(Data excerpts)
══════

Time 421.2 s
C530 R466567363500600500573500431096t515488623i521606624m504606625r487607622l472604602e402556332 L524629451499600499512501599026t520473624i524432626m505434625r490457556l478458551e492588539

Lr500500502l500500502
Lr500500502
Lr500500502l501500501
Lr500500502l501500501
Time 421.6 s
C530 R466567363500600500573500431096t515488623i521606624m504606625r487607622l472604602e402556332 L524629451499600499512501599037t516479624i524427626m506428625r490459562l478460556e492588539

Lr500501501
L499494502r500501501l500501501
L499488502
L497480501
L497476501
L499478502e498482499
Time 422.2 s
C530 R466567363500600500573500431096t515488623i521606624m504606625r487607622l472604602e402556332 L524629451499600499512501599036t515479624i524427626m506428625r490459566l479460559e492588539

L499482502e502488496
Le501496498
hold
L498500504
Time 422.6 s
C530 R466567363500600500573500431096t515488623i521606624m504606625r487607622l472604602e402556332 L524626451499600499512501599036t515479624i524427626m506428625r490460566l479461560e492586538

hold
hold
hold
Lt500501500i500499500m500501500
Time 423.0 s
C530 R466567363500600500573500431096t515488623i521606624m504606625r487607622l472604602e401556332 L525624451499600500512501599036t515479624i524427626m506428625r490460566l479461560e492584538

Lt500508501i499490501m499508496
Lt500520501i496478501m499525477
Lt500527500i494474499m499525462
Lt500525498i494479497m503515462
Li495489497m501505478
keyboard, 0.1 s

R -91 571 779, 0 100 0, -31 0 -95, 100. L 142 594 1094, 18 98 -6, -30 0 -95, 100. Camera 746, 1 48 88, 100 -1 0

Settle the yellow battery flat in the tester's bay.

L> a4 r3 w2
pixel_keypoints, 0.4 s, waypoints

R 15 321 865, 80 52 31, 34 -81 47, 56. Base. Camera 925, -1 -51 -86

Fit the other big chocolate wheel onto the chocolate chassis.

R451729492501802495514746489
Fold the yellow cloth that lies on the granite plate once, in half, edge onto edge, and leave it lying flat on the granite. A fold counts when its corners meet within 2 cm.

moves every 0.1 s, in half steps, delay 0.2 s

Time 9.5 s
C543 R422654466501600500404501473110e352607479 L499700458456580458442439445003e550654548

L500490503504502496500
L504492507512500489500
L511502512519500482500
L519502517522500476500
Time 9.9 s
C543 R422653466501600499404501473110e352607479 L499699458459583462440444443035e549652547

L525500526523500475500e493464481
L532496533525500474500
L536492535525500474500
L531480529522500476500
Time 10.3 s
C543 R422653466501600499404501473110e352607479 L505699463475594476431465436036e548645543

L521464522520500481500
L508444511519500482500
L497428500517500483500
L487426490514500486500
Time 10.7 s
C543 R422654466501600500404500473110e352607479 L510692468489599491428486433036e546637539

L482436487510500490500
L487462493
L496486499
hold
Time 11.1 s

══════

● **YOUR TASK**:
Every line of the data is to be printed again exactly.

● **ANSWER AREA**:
Time 421.2 s
C530 R466567363500600500573500431096t515488623i521606624m504606625r487607622l472604602e402556332 L524629451499600499512501599026t520473624i524432626m505434625r490457556l478458551e492588539

Lr500500502l500500502
Lr500500502
Lr500500502l501500501
Lr500500502l501500501
Time 421.6 s
C530 R466567363500600500573500431096t515488623i521606624m504606625r487607622l472604602e402556332 L524629451499600499512501599037t516479624i524427626m506428625r490459562l478460556e492588539

Lr500501501
L499494502r500501501l500501501
L499488502
L497480501
L497476501
L499478502e498482499
Time 422.2 s
C530 R466567363500600500573500431096t515488623i521606624m504606625r487607622l472604602e402556332 L524629451499600499512501599036t515479624i524427626m506428625r490459566l479460559e492588539

L499482502e502488496
Le501496498
hold
L498500504
Time 422.6 s
C530 R466567363500600500573500431096t515488623i521606624m504606625r487607622l472604602e402556332 L524626451499600499512501599036t515479624i524427626m506428625r490460566l479461560e492586538

hold
hold
hold
Lt500501500i500499500m500501500
Time 423.0 s
C530 R466567363500600500573500431096t515488623i521606624m504606625r487607622l472604602e401556332 L525624451499600500512501599036t515479624i524427626m506428625r490460566l479461560e492584538

Lt500508501i499490501m499508496
Lt500520501i496478501m499525477
Lt500527500i494474499m499525462
Lt500525498i494479497m503515462
Li495489497m501505478
keyboard, 0.1 s

R -91 571 779, 0 100 0, -31 0 -95, 100. L 142 594 1094, 18 98 -6, -30 0 -95, 100. Camera 746, 1 48 88, 100 -1 0

Settle the yellow battery flat in the tester's bay.

L> a4 r3 w2
pixel_keypoints, 0.4 s, waypoints

R 15 321 865, 80 52 31, 34 -81 47, 56. Base. Camera 925, -1 -51 -86

Fit the other big chocolate wheel onto the chocolate chassis.

R451729492501802495514746489
Fold the yellow cloth that lies on the granite plate once, in half, edge onto edge, and leave it lying flat on the granite. A fold counts when its corners meet within 2 cm.

moves every 0.1 s, in half steps, delay 0.2 s

Time 9.5 s
C543 R422654466501600500404501473110e352607479 L499700458456580458442439445003e550654548

L500490503504502496500
L504492507512500489500
L511502512519500482500
L519502517522500476500
Time 9.9 s
C543 R422653466501600499404501473110e352607479 L499699458459583462440444443035e549652547

L525500526523500475500e493464481
L532496533525500474500
L536492535525500474500
L531480529522500476500
Time 10.3 s
C543 R422653466501600499404501473110e352607479 L505699463475594476431465436036e548645543

L521464522520500481500
L508444511519500482500
L497428500517500483500
L487426490514500486500
Time 10.7 s
C543 R422654466501600500404500473110e352607479 L510692468489599491428486433036e546637539

L482436487510500490500
L487462493
L496486499
hold
Time 11.1 s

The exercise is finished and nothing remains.